Eggs can be one of the healthiest foods for people with diabetes to eat. But some people still doubt that fact. And the way many of us prepare them aren’t healthy.
One large fresh, whole, raw egg has just 72 calories. It has a bit more than 6 grams of protein, a bit less than 5 grams of fat, and less than one-third of a gram of carbohydrate, according to the USDA’s National Nutrient Database. No wonder that those of us who follow the low-carb lifestyle usually eat eggs.
Eggs have complete protein with an optimal balance of the nine essential amino acids. The fats are largely monounsaturated and polyunsaturated. The carbohydrates don’t include any sucrose or fructose.
Yet some people are still concerned about the amount of cholesterol in eggs. A large one has 186 mg. The standard diet that our doctors have been recommending for decades is to consume no more than 300 mg of cholesterol a day.
However, some of the most advanced medical minds know that the cholesterol we eat has little effect on our blood levels of cholesterol, high levels of which supposedly lead to heart disease. Actually, more than 20 years ago The New England Journal of Medicine reported that an 88-year-old man regularly ate 25 eggs a day and had a normal cholesterol level. Then, the influential Framingham Heart Study found “no relationship between egg intake and coronary heart disease.”
Our bodies need cholesterol to synthesize bile acids, which are necessary to digest fat. But our bodies keep losing some of these bile acids. “To make up for this, the liver synthesizes approximately 1,500 to 2,000 mg of new cholesterol a day,” according to The Great Cholesterol Myth by Jonny Bowden and Stephen Sinatra, M.D, which I reviewed at “Cholesterol Myths” here. As Drs. Bowden and Sinatra write, “Clearly, the body thinks you need that cholesterol.”
But not all eggs are created equal. The best eggs are pasture raised and omega-3 enriched.
I make sure that the eggs I buy are not only cage-free but also pasture raised. “The vast majority of egg-laying hens in the United States are confined in battery cages,” according to the Humane Society. On average, each caged laying hen is afforded only 67 square inches of cage space.”

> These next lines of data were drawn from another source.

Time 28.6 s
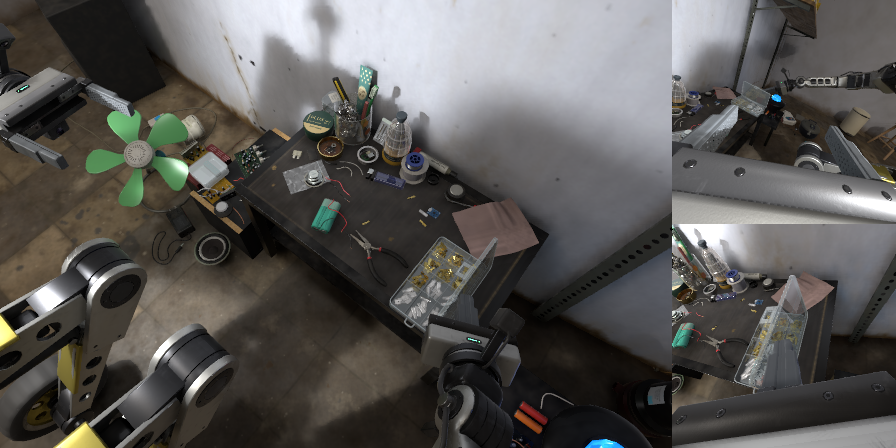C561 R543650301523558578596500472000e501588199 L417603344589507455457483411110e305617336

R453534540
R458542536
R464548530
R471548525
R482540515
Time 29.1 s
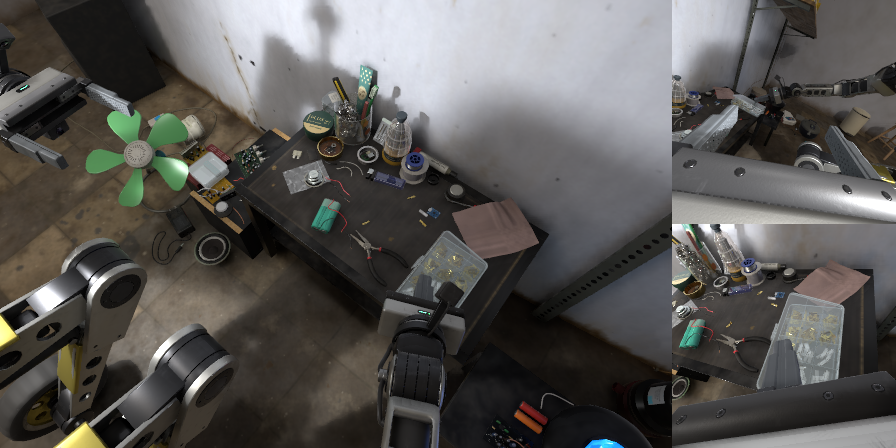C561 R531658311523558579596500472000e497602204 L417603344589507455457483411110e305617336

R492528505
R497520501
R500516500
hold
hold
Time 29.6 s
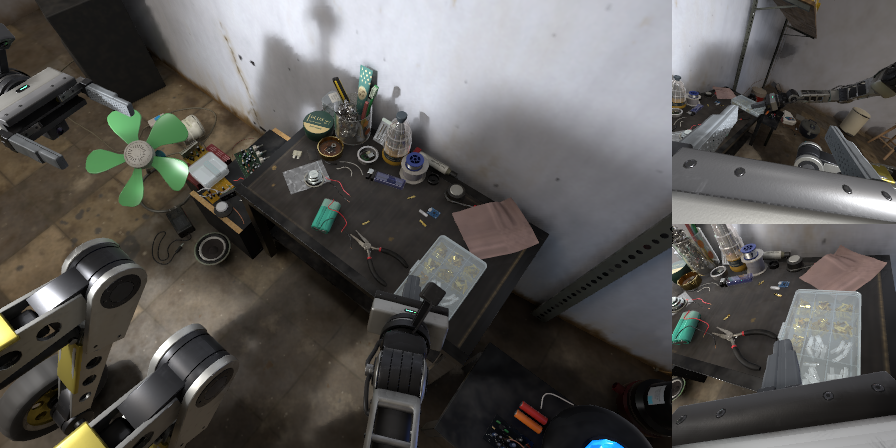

When we eat omega-3 enriched eggs, we give a little boost to our ratio of non-inflammatory omega-3 fatty acids to inflammatory omega-6 fatty acids. I’ve written here many times about these two fats, and perhaps my most useful post about them was “Cutting Back on Omega-6.”
But how we prepare the eggs we eat matters just as much. After years of eating fried eggs, I learned this from Dr. Ron Rosedale.
“The yolk of the egg is high in fat and very vulnerable to oxidation,” he writes with Carol Colman in The Rosedale Diet. This is “especially so in high-omega-3 eggs, and especially if it is cooked at very high temperatures. Therefore, I do not recommend cooking methods for eggs that produce excess heat (such as frying). Egg yolks should always be cooked under water where the temperature cannot exceed 212 degrees F., and where they are less likely to be exposed to oxygen. Eggs can be poached, soft-boiled, or slightly hard-boiled.”